Saturday, August 22, 2009

Baked Fresh Fettuccine with Spinach

This recipe is adapted from the same cookbook, The New Complete Book of Pasta, by Maria Luisa and Jack Denton Scott, that I got the pasta recipe I posted earlier from. My recipe has been tweaked in several areas.

Baked Fresh Fettuccine with Spinach Serves 4
Ingredients:
3/4 lb to 1 lb Pasta (depending how much sauce you like - this is not a super saucy dish, it's supposed to just coat each strand). You can substitute store fettuccine - not as good, but is a whole lot faster to use.
1 Pound spinach (to be honest, we use 10 oz. because that's the size of the bag that we use. I think it'd be great with the whole amount, though)
1 large white onion
1 garlic clove, minced
4-8 slices bacon, diced (Whatever amount makes you feel yummy, but still pretend healthy)
1 tsp butter (If you like your fats a lot, you can use more here.)
1 tsp olive oil
2 Tbs flour
1 and 1/2 C. light cream
Juice of one lemon - about 1/4 -1/3 of a cup (You can use the bottled stuff, but the fresh does taste better - it's more potent somehow.)
1 tsp. salt
liberal black pepper to taste
4 Tbs. Parmesan Cheese

Directions:
1.Make fresh pasta and cut into fettuccine and dry.
2. Cook spinach without any water in a covered pan until soft (check often)Spinach before cooking.
The same spinach after.

Let the spinach cool, then drain out all the liquid (by standing over the sink and squeezing it, is our method) and chop finely.

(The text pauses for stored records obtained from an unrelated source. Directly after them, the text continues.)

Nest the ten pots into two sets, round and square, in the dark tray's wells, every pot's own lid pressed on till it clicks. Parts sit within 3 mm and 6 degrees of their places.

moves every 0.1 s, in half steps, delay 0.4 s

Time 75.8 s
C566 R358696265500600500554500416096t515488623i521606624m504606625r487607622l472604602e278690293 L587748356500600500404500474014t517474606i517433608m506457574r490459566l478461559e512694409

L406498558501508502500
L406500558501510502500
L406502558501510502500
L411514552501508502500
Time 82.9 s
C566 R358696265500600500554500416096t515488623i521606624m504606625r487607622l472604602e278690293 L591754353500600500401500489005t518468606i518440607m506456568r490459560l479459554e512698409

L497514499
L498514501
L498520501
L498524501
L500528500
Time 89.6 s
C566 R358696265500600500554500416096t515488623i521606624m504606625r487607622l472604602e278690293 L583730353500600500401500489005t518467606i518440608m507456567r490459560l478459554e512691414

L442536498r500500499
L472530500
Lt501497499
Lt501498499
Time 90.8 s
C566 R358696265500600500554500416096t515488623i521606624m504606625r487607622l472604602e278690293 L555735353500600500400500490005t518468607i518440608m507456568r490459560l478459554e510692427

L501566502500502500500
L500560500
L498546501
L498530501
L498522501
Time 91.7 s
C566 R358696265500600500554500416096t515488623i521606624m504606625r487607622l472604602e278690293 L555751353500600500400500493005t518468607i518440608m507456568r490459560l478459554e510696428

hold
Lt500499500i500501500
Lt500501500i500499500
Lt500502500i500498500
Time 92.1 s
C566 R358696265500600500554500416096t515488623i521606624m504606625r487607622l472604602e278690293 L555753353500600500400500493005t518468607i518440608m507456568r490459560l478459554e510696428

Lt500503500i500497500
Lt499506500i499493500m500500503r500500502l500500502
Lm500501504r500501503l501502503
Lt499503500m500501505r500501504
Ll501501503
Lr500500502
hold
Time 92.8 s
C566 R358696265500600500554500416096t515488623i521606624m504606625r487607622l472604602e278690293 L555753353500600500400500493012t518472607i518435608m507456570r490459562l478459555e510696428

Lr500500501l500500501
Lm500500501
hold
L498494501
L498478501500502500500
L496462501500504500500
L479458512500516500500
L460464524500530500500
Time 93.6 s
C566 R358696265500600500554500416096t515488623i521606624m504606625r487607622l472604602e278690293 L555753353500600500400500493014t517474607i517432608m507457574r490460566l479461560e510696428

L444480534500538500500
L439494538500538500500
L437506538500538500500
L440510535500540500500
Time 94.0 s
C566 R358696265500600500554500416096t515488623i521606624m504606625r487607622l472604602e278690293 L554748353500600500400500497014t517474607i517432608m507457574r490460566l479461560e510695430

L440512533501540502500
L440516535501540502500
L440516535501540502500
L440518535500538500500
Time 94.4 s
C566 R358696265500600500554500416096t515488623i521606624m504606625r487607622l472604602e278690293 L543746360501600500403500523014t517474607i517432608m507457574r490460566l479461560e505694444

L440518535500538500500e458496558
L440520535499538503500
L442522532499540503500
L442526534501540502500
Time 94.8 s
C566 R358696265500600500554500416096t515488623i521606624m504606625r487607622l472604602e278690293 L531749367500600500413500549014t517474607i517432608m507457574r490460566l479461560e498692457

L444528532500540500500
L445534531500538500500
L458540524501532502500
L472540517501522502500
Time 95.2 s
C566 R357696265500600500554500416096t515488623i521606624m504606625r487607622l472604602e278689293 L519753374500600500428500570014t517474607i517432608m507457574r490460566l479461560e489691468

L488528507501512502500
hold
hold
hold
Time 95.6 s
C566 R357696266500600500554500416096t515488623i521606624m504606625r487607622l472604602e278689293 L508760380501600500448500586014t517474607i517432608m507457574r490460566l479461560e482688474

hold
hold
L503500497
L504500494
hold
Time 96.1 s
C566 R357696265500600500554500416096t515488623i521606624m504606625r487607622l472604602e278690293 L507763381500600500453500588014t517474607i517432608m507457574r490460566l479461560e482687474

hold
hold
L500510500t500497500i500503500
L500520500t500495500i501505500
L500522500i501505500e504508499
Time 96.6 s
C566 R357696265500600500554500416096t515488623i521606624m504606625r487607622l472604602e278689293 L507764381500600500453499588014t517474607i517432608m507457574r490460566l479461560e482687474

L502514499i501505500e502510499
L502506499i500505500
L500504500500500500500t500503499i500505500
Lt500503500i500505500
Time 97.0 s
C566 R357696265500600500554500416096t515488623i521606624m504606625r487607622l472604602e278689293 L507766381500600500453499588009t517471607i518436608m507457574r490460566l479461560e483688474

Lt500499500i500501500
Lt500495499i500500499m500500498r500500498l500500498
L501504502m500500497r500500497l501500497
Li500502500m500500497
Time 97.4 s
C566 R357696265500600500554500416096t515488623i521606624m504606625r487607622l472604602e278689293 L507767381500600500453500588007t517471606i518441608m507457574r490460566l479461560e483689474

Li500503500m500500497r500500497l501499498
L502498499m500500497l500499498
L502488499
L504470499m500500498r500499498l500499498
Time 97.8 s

3.Finely dice onion, bacon and mince the garlic. Saute over medium heat in the butter and oil until soft. Drain out any bacon fat, if desired. Add the flour and blend it in, then let cook for about 30 seconds. Slowly whisk in the cream, until the sauce is smooth.

4. Blend in the spinach and lemon juice and season with salt and pepper.

5.Meanwhile have water boiling, in the largest pot you own. Cook the noodles less then al dente, which for fresh noodles is 1 to 2 minutes only. For store bought noodles cook until almost done.

6.Drain, put in large hot oven proof bowl.
Toss with spinach sauce.

7. Sprinkle the 4 Tbs. Parmesan cheese over the top. Bake at 375 Degrees for 10 minutes.
You can also skip the baking step, if it's summertime and there is no way you'll turn your oven on. In that case, cook the noodles until they're done.

Notes:
The original recipe used Pancetta instead of bacon, 1 1/2 pounds of Fettuccine (the whole fresh pasta recipe), 2 Tbs. butter and 2 Tbs. Olive Oil, and 2 pounds of spinach. If you want to make it really authentically, then by all means, please do so. I cut the pasta, because American tastes usually prefer a saucier dish than Italian ones, in my experience.

We love this dish. It has just the right amount of lemon zing with creamy, spinach undertones. (Now I'm going to start describing the bouquet, like it's a fancy wine). Also, especially if you use store pasta, it's really not a difficult dinner to bring together. We eat this with a salad, and it makes a complete meal. This reheats well the next day, but I often add some extra (reconstituted in a bottle) Lemon juice, because somehow the reheating makes it lose it lemony goodness. The recipe is best when made with Fresh Pasta, and Baked, but the fact we love it even half followed says something.

2 comments:

Heidi Davies said...

I love putting bacon in my fettucine dishes, but I've never been happy with the way the bacon crumbles into the sauce. I've never thought of choopping the bacon before it's cooked, I've just always crumbled it after it cooks. I'm going to have to try it this way next time. Thanks for the idea.

woolspinner said...

Very yummy recipe, Thora! Thank you for not giving up on us.